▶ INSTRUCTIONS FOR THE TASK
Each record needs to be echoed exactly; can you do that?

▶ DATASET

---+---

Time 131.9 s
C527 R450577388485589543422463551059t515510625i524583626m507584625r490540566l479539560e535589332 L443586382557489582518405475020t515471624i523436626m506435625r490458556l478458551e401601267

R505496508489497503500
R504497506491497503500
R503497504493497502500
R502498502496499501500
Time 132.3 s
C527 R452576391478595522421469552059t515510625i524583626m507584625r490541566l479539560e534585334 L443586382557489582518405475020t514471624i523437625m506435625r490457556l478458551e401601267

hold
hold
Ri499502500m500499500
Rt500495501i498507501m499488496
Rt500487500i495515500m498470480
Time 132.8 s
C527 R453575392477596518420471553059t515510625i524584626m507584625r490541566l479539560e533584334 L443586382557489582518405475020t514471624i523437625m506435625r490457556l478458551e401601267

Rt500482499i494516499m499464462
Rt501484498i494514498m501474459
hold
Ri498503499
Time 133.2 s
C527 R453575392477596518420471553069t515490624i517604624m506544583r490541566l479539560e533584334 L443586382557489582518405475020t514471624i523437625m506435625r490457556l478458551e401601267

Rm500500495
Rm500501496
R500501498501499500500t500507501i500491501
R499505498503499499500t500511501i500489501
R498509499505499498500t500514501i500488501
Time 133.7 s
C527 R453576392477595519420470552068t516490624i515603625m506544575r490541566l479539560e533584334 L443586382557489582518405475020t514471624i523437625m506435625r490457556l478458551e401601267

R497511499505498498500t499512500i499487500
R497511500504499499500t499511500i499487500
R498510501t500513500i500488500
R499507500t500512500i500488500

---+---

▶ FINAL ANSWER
Time 131.9 s
C527 R450577388485589543422463551059t515510625i524583626m507584625r490540566l479539560e535589332 L443586382557489582518405475020t515471624i523436626m506435625r490458556l478458551e401601267

R505496508489497503500
R504497506491497503500
R503497504493497502500
R502498502496499501500
Time 132.3 s
C527 R452576391478595522421469552059t515510625i524583626m507584625r490541566l479539560e534585334 L443586382557489582518405475020t514471624i523437625m506435625r490457556l478458551e401601267

hold
hold
Ri499502500m500499500
Rt500495501i498507501m499488496
Rt500487500i495515500m498470480
Time 132.8 s
C527 R453575392477596518420471553059t515510625i524584626m507584625r490541566l479539560e533584334 L443586382557489582518405475020t514471624i523437625m506435625r490457556l478458551e401601267

Rt500482499i494516499m499464462
Rt501484498i494514498m501474459
hold
Ri498503499
Time 133.2 s
C527 R453575392477596518420471553069t515490624i517604624m506544583r490541566l479539560e533584334 L443586382557489582518405475020t514471624i523437625m506435625r490457556l478458551e401601267

Rm500500495
Rm500501496
R500501498501499500500t500507501i500491501
R499505498503499499500t500511501i500489501
R498509499505499498500t500514501i500488501
Time 133.7 s
C527 R453576392477595519420470552068t516490624i515603625m506544575r490541566l479539560e533584334 L443586382557489582518405475020t514471624i523437625m506435625r490457556l478458551e401601267

R497511499505498498500t499512500i499487500
R497511500504499499500t499511500i499487500
R498510501t500513500i500488500
R499507500t500512500i500488500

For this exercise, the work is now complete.